ZigZag Freenote added a comment - 04/Dec/07 10:51 PM
As there are no negative votes, a counter issue could be used to have a poll. But, an issue having more watches than votes is a good sign that people do not agree with it. But of course it's not a measure, people watch for various reasons, and it is not trackable, watchers will remove their watches. For the recordd, it's 6:4 in favor of watches right now.

Prokofy Neva added a comment - 05/Dec/07 06:11 AM
WarKirby, this JIRA goes to the heart of the problem with you and a few other very active contributors: you need to stop closing issues you don't like, and leave them alone. Just because you don't like an issue or feel it is unwarranted isn't a reason to close it. There's no absolute requirement that issues constantly be closed because of "cluttering" the JIRA. If you don't like an issue, ignore it, and move on to the many others that you'd prefer to work on.

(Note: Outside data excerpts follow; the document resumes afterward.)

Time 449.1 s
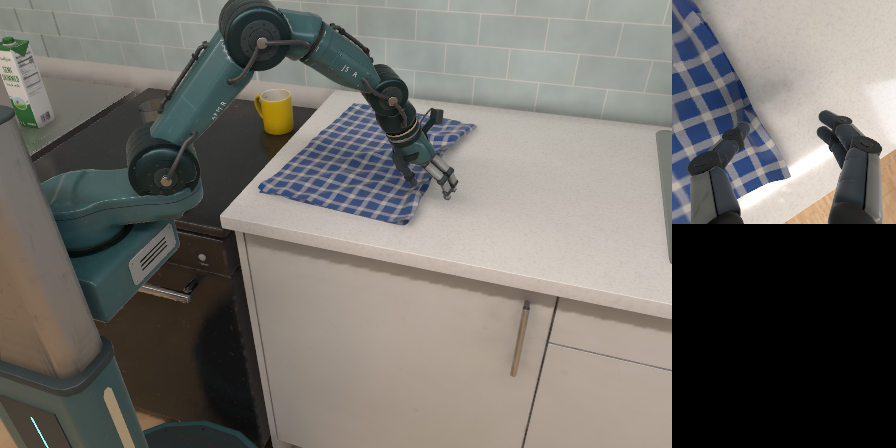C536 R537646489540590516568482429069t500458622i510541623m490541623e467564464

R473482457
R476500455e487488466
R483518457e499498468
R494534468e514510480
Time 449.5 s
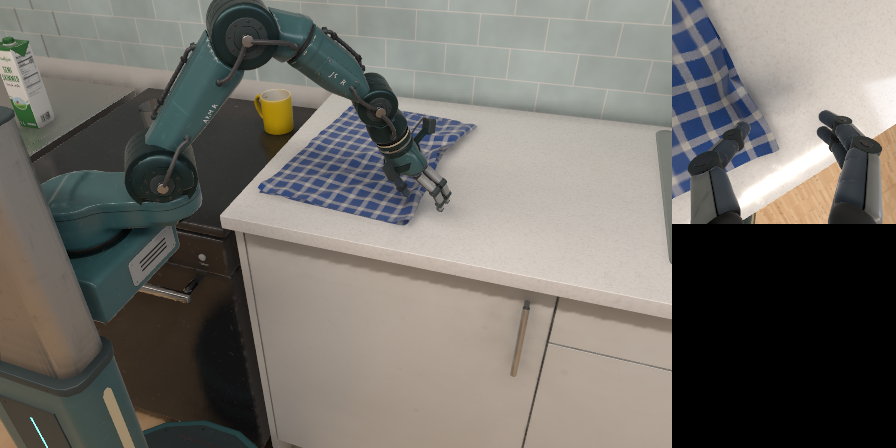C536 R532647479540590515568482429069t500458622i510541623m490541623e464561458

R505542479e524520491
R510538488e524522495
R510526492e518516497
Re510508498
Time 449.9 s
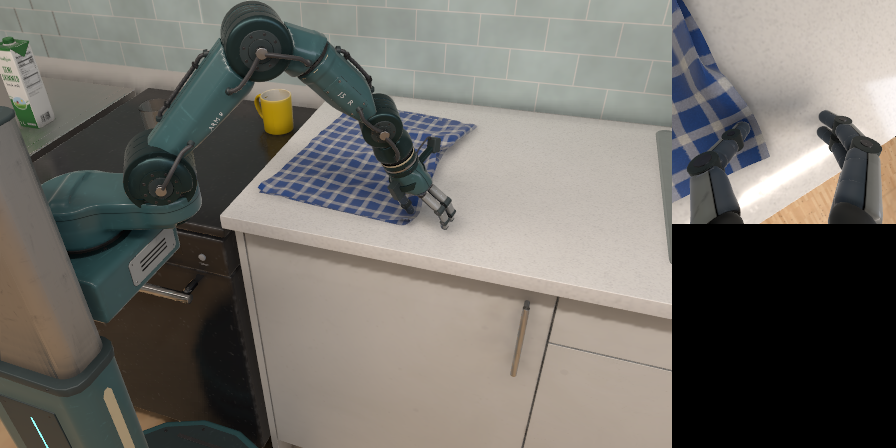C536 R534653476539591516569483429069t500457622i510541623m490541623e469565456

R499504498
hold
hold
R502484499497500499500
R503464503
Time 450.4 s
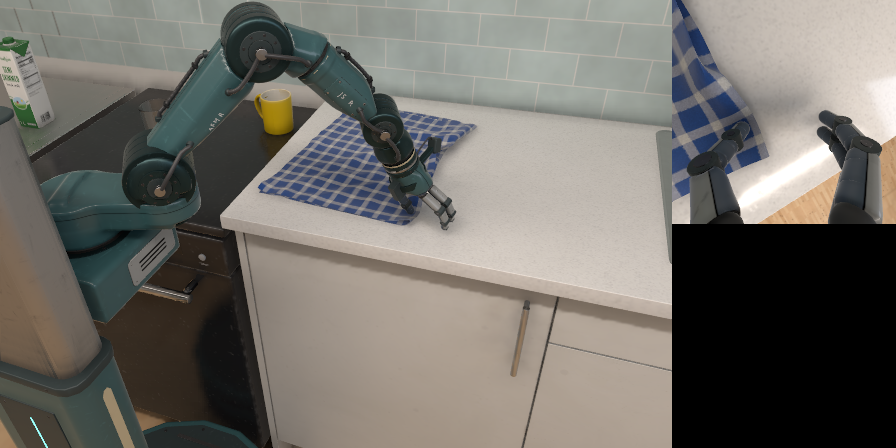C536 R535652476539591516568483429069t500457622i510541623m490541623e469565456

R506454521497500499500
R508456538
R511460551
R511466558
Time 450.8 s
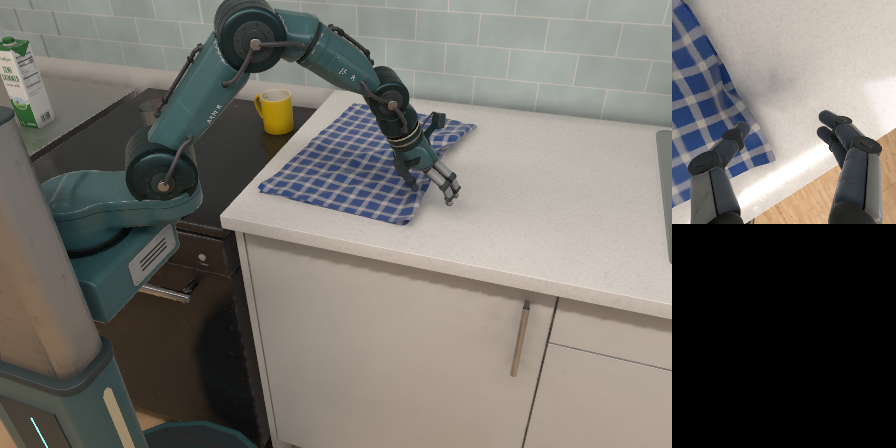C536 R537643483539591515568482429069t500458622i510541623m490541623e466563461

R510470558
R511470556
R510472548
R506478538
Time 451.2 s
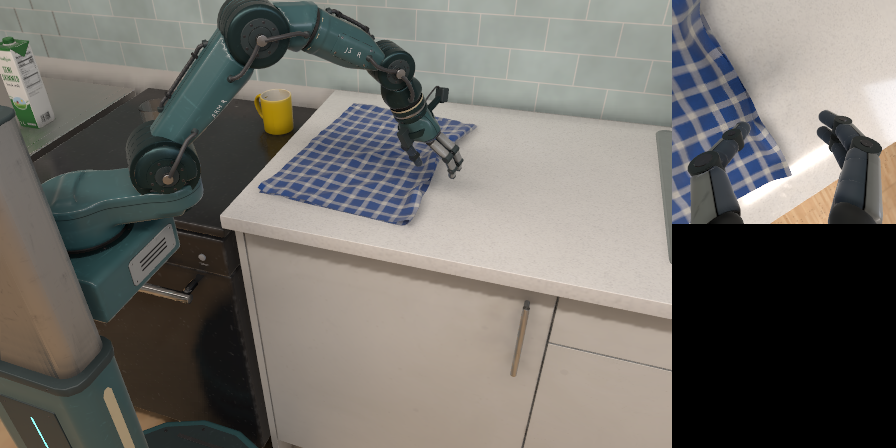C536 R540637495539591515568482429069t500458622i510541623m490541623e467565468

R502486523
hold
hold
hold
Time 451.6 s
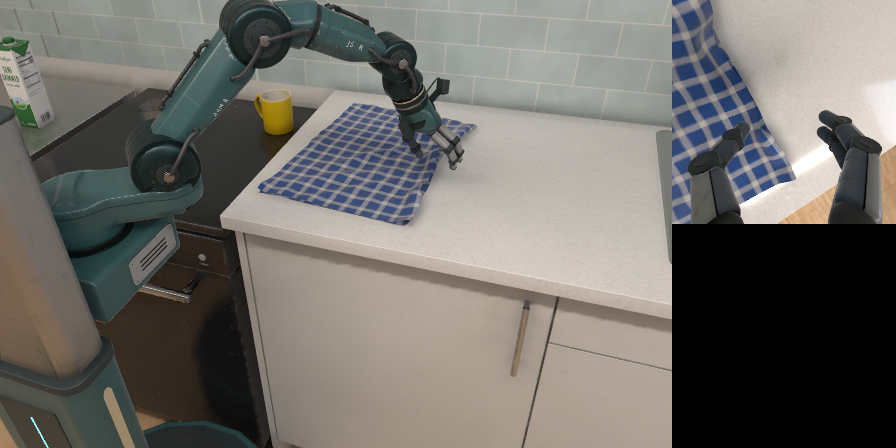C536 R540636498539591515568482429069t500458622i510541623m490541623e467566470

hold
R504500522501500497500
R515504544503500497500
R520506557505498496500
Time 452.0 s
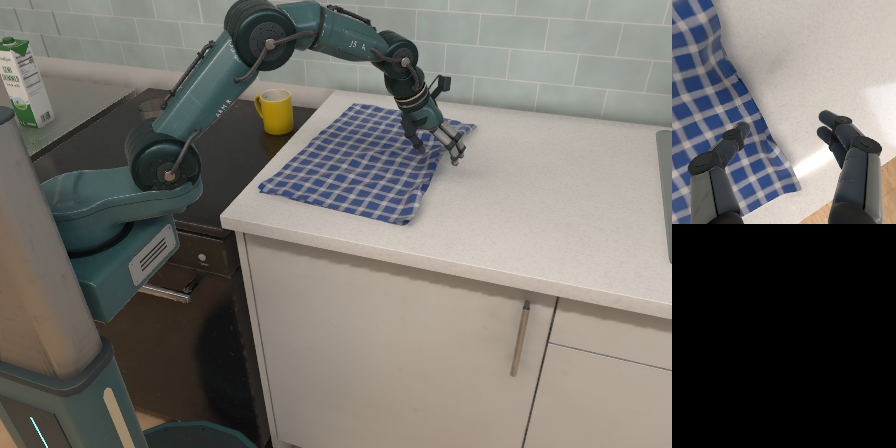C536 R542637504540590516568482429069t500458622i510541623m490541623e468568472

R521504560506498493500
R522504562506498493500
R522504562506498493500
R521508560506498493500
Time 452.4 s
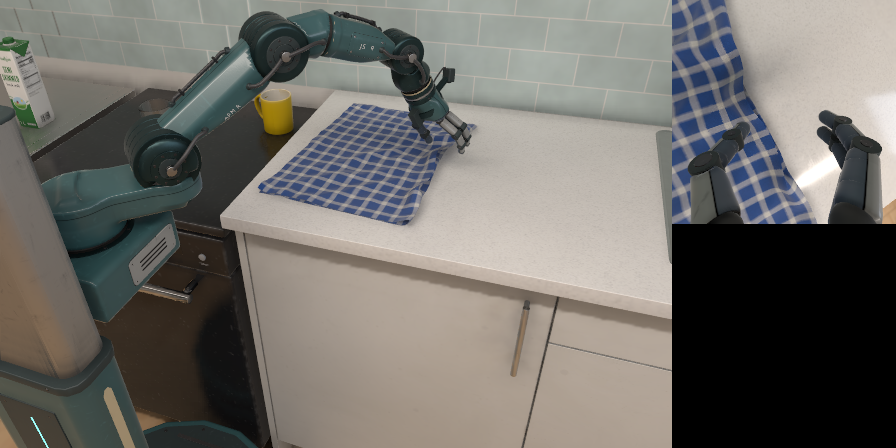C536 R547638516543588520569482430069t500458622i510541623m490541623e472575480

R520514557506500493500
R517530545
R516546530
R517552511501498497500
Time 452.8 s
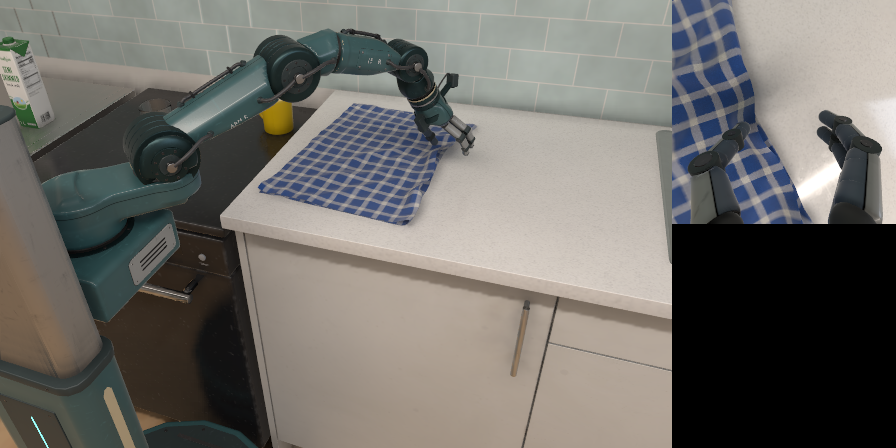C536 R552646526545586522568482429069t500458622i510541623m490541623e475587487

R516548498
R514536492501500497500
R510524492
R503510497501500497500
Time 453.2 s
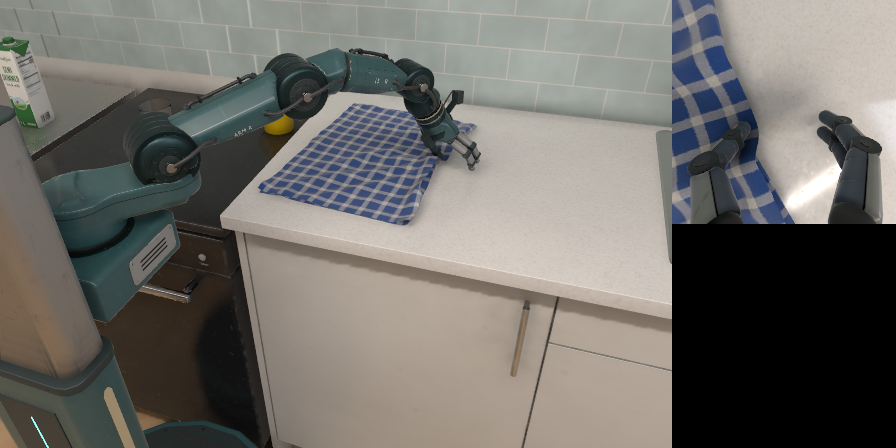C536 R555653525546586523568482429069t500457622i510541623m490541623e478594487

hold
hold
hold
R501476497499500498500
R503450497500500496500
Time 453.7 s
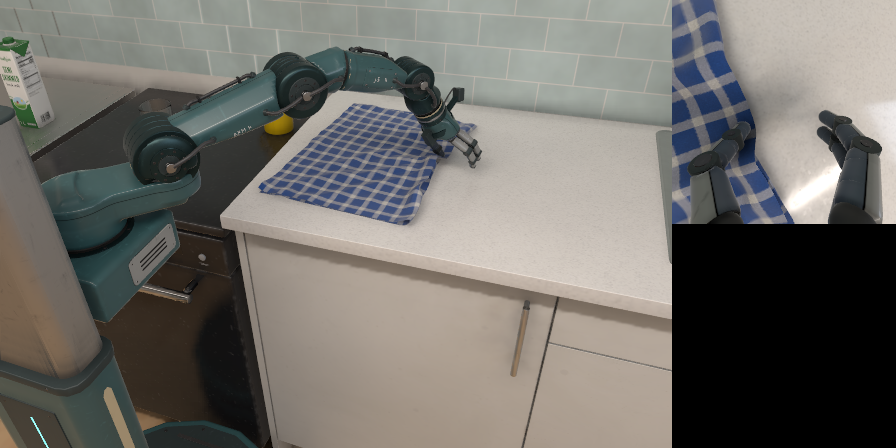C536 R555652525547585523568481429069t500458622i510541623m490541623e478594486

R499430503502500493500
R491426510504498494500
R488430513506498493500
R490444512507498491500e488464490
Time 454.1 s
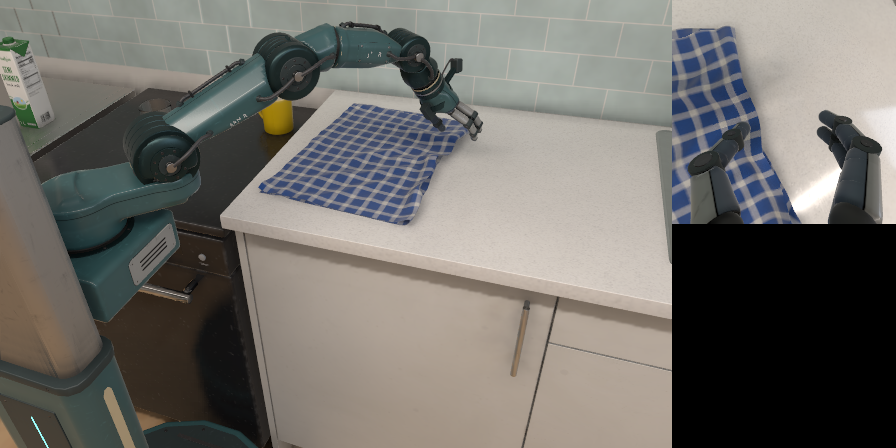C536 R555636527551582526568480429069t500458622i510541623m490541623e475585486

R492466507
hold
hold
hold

Zigzag, there is absolutely no necessary correlation between the number of people who watch an issue, and the number voting, and to imply that is to create undue pressure for closure around an issue. Some people are intimidated enough not to vote because they don't want to face the very ferocious group peer pressure here to close issues. Whether or not the watchers favour the issue is irrelevant; they are merely watching.

I would reject any notion of a "counter issue" as this JIRA itself is a counter issue to the significant number of premature and unjustified closures taking place, and frankly, no "poll" is going to ever be accepted as accurate and reflecting any kind of "democratic will of the majority"; it will merely be an indicator for the tiny core of closures to flash mob it, a chronic problem with all wikis.

Seg, this isn't a bug, it's a new feature. As such it, needs to be left alone for the original proposer to refine it, seek votes in favour of it, and not face the heavy pressure of the tiny minority of users and readers who agitate to close things they don't like. Just leave it alone.


Argent Stonecutter added a comment - 29/Dec/07 10:46 AM
Warkirby: I would tend to agree with most of your reasons for closing issues, but this one I strongly disagree with:
  • Silly feature requests. "Add gold farming so noobs can have a job".

"Silly" is too subjective. Even though there are obviously silly requests, there's too much of a grey area. I'm also wary of the 'detrimental' category, for the same reason. There's been a number of features that have been dropped, nerfed, or limited that don't need to be, and there's been excessive restrictions on new features (for example, the new camera controls).

Prok: Do you have evidence that people are being harassed to remove votes or that there's any other pressure that would make people afraid to vote for an issue?